Elle fait valoir que :
- le signataire de la décision litigieuse bénéficiait d'une délégation de signature régulièrement publiée ;
- la décision attaquée est suffisamment motivée ;
- l'avis émis par la commission de réforme le 19 novembre 2020 a bien été communiqué à Mme H... ;
- Mme H... a présenté ses observations écrites avant la réunion de la commission de réforme ; son audition n'aurait apporté aucun élément utile à la commission, qui disposait de toutes les informations nécessaires pour se prononcer sur sa situation ;
- le moyen tiré de l'absence de présence d'un médecin spécialiste de sa pathologie au sein de la commission de réforme n'est pas assorti de précisions suffisantes ; en tout état de cause, la présence d'un tel spécialiste n'est obligatoire que si elle est réellement nécessaire pour l'appréciation de la situation de l'agent, ce qui n'est pas le cas en l'espèce ; les membres de la commission de réforme disposaient de son dossier médical, comportant les rapports d'expertise de deux médecins spécialistes agréés, un otorhinolaryngologiste et un psychiatre ;
- Mme H... présente un état pathologique préexistant ; son état de santé est dû à un état dépressif névrotique ;
- pour le surplus, elle s'en rapporte à ses écritures de première instance.

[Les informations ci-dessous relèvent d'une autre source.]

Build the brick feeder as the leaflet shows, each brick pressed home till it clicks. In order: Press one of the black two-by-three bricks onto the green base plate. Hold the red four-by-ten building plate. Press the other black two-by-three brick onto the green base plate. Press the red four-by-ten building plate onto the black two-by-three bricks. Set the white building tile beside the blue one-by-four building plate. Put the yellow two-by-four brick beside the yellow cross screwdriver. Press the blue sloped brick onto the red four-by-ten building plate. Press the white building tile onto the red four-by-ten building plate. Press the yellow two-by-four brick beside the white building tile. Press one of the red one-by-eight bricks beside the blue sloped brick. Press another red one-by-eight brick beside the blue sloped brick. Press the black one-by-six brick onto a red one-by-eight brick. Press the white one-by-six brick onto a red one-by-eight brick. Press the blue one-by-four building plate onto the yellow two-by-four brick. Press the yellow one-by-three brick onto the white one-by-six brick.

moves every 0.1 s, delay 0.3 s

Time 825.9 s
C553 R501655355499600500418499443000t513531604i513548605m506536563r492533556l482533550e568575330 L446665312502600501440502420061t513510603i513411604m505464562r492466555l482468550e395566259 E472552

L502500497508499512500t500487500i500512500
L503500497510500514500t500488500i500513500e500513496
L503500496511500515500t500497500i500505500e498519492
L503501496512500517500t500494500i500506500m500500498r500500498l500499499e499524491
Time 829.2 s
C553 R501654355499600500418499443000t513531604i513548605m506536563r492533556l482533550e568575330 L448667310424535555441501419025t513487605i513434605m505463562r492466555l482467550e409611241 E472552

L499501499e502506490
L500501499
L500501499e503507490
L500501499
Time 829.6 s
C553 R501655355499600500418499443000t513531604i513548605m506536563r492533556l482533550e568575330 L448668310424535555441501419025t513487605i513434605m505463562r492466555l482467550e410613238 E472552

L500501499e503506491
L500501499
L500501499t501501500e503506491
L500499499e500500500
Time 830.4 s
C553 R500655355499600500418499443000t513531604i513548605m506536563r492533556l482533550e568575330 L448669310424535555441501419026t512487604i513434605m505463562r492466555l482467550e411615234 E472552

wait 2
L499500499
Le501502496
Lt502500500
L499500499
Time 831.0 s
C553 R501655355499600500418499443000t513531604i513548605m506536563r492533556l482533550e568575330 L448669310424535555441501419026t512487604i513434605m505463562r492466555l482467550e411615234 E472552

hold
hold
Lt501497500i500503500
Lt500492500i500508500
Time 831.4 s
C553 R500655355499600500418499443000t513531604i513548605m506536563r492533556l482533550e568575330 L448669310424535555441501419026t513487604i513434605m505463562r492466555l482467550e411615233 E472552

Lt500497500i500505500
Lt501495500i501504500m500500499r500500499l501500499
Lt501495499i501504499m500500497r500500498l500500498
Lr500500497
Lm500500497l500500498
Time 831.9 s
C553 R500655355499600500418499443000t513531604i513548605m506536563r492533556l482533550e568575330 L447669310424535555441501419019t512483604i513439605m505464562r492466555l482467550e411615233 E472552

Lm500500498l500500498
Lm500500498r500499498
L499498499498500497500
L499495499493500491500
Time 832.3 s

Par une ordonnance du 4 septembre 2024, la clôture d'instruction a été fixée en dernier lieu au 4 octobre 2024 à 12 heures.
Vu les autres pièces du dossier.
Vu :
- le code des relations entre le public et l'administration ;
- la loi n°83-634 du 13 juillet 1983 ;
- la loi n° 84-16 du 11 janvier 1984 ;
- le décret n° 86-442 du 14 mars 1986 ;
- le code de justice administrative.
Les parties ont été régulièrement averties du jour de l'audience.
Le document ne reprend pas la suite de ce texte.